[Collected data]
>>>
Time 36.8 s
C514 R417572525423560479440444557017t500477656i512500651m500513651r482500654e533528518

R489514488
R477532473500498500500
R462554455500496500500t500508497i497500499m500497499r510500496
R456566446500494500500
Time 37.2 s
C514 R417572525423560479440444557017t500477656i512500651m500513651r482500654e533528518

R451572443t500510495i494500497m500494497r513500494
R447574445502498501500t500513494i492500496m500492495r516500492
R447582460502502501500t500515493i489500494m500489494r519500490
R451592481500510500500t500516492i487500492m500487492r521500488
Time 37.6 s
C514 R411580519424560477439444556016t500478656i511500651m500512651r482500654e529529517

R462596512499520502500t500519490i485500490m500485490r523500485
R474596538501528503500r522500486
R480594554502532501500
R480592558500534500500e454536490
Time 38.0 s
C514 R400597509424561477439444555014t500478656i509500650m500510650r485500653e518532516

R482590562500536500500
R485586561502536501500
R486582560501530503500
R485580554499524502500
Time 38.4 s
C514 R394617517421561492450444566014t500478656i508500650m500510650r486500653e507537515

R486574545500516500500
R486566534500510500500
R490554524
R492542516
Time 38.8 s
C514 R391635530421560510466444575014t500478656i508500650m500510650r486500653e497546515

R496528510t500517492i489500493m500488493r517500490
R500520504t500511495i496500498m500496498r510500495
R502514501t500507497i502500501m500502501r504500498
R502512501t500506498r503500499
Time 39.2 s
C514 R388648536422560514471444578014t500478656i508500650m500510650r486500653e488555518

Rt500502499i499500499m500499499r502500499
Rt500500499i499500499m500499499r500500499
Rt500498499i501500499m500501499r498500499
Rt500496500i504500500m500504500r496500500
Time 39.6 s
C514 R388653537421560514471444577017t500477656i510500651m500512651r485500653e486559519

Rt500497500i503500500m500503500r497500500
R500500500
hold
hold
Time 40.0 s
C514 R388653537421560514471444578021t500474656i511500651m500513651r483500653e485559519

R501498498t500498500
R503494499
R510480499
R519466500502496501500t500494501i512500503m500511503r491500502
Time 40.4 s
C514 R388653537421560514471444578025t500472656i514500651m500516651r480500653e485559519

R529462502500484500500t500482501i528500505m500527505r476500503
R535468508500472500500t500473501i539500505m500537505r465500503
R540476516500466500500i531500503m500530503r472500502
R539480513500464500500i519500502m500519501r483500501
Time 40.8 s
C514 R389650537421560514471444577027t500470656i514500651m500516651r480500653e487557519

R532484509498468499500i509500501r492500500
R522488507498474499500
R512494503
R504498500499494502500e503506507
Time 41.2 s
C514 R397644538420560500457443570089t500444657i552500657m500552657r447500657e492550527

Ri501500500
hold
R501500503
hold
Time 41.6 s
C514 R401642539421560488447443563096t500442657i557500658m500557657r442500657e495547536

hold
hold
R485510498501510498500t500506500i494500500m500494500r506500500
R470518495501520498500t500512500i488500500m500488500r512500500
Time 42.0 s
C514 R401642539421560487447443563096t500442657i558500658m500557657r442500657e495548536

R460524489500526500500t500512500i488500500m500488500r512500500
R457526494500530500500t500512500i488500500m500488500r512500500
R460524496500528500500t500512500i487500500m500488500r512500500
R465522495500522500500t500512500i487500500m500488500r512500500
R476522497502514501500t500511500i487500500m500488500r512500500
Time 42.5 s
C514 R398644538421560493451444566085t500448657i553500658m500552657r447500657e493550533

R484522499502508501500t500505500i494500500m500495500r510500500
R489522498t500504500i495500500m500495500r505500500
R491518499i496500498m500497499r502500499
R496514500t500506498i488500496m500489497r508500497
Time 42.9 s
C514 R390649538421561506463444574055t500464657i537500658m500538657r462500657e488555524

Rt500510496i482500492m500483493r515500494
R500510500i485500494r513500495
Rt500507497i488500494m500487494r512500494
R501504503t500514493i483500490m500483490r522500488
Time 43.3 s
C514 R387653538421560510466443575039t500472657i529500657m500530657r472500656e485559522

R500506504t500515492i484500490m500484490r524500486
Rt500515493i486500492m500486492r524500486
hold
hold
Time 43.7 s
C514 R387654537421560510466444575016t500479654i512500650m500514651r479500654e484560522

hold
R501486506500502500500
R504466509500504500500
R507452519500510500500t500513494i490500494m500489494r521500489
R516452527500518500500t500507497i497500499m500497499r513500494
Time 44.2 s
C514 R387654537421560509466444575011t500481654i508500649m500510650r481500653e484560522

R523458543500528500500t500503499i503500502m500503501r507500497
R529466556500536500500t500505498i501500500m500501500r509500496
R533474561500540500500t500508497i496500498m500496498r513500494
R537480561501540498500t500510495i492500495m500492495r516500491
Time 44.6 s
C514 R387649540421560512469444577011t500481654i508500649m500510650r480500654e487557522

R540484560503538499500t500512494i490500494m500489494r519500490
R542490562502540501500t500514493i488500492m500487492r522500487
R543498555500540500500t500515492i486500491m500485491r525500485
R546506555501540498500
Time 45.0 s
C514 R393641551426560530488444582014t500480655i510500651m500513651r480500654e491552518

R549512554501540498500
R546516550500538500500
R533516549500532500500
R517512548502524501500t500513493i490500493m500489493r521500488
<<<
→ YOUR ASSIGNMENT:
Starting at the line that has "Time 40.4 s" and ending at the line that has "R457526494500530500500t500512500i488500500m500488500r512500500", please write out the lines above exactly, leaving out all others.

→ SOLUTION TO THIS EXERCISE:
Time 40.4 s
C514 R388653537421560514471444578025t500472656i514500651m500516651r480500653e485559519

R529462502500484500500t500482501i528500505m500527505r476500503
R535468508500472500500t500473501i539500505m500537505r465500503
R540476516500466500500i531500503m500530503r472500502
R539480513500464500500i519500502m500519501r483500501
Time 40.8 s
C514 R389650537421560514471444577027t500470656i514500651m500516651r480500653e487557519

R532484509498468499500i509500501r492500500
R522488507498474499500
R512494503
R504498500499494502500e503506507
Time 41.2 s
C514 R397644538420560500457443570089t500444657i552500657m500552657r447500657e492550527

Ri501500500
hold
R501500503
hold
Time 41.6 s
C514 R401642539421560488447443563096t500442657i557500658m500557657r442500657e495547536

hold
hold
R485510498501510498500t500506500i494500500m500494500r506500500
R470518495501520498500t500512500i488500500m500488500r512500500
Time 42.0 s
C514 R401642539421560487447443563096t500442657i558500658m500557657r442500657e495548536

R460524489500526500500t500512500i488500500m500488500r512500500
R457526494500530500500t500512500i488500500m500488500r512500500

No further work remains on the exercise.